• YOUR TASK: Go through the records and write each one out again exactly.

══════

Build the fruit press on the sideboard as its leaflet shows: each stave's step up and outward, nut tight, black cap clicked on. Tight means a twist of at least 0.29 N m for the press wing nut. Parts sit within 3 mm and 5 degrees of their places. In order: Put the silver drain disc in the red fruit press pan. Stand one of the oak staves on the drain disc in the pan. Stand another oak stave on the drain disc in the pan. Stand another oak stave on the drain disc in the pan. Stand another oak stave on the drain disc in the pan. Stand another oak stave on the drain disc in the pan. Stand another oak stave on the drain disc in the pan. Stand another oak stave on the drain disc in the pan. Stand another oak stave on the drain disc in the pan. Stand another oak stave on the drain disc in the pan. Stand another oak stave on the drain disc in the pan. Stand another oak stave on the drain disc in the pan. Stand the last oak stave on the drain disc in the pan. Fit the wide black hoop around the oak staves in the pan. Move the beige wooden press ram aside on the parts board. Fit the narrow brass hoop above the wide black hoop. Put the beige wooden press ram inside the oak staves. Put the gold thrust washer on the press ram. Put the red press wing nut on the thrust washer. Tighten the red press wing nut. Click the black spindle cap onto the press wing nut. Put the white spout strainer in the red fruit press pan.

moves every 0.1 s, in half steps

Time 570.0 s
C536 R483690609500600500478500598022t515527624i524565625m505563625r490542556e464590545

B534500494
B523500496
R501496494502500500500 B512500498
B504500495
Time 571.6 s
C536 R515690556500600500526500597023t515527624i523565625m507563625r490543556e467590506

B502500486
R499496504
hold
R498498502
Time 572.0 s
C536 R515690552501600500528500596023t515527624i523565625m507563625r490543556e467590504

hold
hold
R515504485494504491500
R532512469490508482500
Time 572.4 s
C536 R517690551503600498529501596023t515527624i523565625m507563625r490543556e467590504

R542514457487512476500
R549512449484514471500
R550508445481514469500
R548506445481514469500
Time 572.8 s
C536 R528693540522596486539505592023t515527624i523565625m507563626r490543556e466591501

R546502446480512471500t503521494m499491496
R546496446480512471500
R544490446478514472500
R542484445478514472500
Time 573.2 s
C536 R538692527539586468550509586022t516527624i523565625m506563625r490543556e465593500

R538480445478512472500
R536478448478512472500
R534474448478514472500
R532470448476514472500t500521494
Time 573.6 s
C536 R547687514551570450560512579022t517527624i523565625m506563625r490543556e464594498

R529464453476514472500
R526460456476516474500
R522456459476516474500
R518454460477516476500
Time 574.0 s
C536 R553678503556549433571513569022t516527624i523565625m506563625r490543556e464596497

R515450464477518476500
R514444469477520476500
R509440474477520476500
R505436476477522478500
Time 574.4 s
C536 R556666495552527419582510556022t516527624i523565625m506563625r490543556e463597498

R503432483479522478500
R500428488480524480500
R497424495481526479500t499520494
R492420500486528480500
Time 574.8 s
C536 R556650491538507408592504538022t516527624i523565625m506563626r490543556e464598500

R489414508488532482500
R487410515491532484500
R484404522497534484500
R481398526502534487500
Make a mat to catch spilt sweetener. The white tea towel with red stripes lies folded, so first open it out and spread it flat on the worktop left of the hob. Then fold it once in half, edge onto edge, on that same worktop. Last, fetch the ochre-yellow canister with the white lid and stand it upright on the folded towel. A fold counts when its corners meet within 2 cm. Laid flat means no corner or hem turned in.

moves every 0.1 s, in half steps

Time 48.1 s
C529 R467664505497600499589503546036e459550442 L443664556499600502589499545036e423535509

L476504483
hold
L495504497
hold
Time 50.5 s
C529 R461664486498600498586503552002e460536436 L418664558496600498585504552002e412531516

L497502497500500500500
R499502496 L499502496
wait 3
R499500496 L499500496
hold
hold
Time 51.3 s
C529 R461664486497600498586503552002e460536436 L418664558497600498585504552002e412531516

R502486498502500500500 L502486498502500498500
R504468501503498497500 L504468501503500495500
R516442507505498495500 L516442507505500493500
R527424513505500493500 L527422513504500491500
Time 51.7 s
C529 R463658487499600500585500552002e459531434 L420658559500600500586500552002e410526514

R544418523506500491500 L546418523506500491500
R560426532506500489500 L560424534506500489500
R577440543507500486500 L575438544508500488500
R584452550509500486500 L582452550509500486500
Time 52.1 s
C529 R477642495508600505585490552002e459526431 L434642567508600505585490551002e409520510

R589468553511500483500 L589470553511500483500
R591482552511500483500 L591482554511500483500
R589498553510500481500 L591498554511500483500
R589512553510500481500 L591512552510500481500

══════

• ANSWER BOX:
Build the fruit press on the sideboard as its leaflet shows: each stave's step up and outward, nut tight, black cap clicked on. Tight means a twist of at least 0.29 N m for the press wing nut. Parts sit within 3 mm and 5 degrees of their places. In order: Put the silver drain disc in the red fruit press pan. Stand one of the oak staves on the drain disc in the pan. Stand another oak stave on the drain disc in the pan. Stand another oak stave on the drain disc in the pan. Stand another oak stave on the drain disc in the pan. Stand another oak stave on the drain disc in the pan. Stand another oak stave on the drain disc in the pan. Stand another oak stave on the drain disc in the pan. Stand another oak stave on the drain disc in the pan. Stand another oak stave on the drain disc in the pan. Stand another oak stave on the drain disc in the pan. Stand another oak stave on the drain disc in the pan. Stand the last oak stave on the drain disc in the pan. Fit the wide black hoop around the oak staves in the pan. Move the beige wooden press ram aside on the parts board. Fit the narrow brass hoop above the wide black hoop. Put the beige wooden press ram inside the oak staves. Put the gold thrust washer on the press ram. Put the red press wing nut on the thrust washer. Tighten the red press wing nut. Click the black spindle cap onto the press wing nut. Put the white spout strainer in the red fruit press pan.

moves every 0.1 s, in half steps

Time 570.0 s
C536 R483690609500600500478500598022t515527624i524565625m505563625r490542556e464590545

B534500494
B523500496
R501496494502500500500 B512500498
B504500495
Time 571.6 s
C536 R515690556500600500526500597023t515527624i523565625m507563625r490543556e467590506

B502500486
R499496504
hold
R498498502
Time 572.0 s
C536 R515690552501600500528500596023t515527624i523565625m507563625r490543556e467590504

hold
hold
R515504485494504491500
R532512469490508482500
Time 572.4 s
C536 R517690551503600498529501596023t515527624i523565625m507563625r490543556e467590504

R542514457487512476500
R549512449484514471500
R550508445481514469500
R548506445481514469500
Time 572.8 s
C536 R528693540522596486539505592023t515527624i523565625m507563626r490543556e466591501

R546502446480512471500t503521494m499491496
R546496446480512471500
R544490446478514472500
R542484445478514472500
Time 573.2 s
C536 R538692527539586468550509586022t516527624i523565625m506563625r490543556e465593500

R538480445478512472500
R536478448478512472500
R534474448478514472500
R532470448476514472500t500521494
Time 573.6 s
C536 R547687514551570450560512579022t517527624i523565625m506563625r490543556e464594498

R529464453476514472500
R526460456476516474500
R522456459476516474500
R518454460477516476500
Time 574.0 s
C536 R553678503556549433571513569022t516527624i523565625m506563625r490543556e464596497

R515450464477518476500
R514444469477520476500
R509440474477520476500
R505436476477522478500
Time 574.4 s
C536 R556666495552527419582510556022t516527624i523565625m506563625r490543556e463597498

R503432483479522478500
R500428488480524480500
R497424495481526479500t499520494
R492420500486528480500
Time 574.8 s
C536 R556650491538507408592504538022t516527624i523565625m506563626r490543556e464598500

R489414508488532482500
R487410515491532484500
R484404522497534484500
R481398526502534487500
Make a mat to catch spilt sweetener. The white tea towel with red stripes lies folded, so first open it out and spread it flat on the worktop left of the hob. Then fold it once in half, edge onto edge, on that same worktop. Last, fetch the ochre-yellow canister with the white lid and stand it upright on the folded towel. A fold counts when its corners meet within 2 cm. Laid flat means no corner or hem turned in.

moves every 0.1 s, in half steps

Time 48.1 s
C529 R467664505497600499589503546036e459550442 L443664556499600502589499545036e423535509

L476504483
hold
L495504497
hold
Time 50.5 s
C529 R461664486498600498586503552002e460536436 L418664558496600498585504552002e412531516

L497502497500500500500
R499502496 L499502496
wait 3
R499500496 L499500496
hold
hold
Time 51.3 s
C529 R461664486497600498586503552002e460536436 L418664558497600498585504552002e412531516

R502486498502500500500 L502486498502500498500
R504468501503498497500 L504468501503500495500
R516442507505498495500 L516442507505500493500
R527424513505500493500 L527422513504500491500
Time 51.7 s
C529 R463658487499600500585500552002e459531434 L420658559500600500586500552002e410526514

R544418523506500491500 L546418523506500491500
R560426532506500489500 L560424534506500489500
R577440543507500486500 L575438544508500488500
R584452550509500486500 L582452550509500486500
Time 52.1 s
C529 R477642495508600505585490552002e459526431 L434642567508600505585490551002e409520510

R589468553511500483500 L589470553511500483500
R591482552511500483500 L591482554511500483500
R589498553510500481500 L591498554511500483500
R589512553510500481500 L591512552510500481500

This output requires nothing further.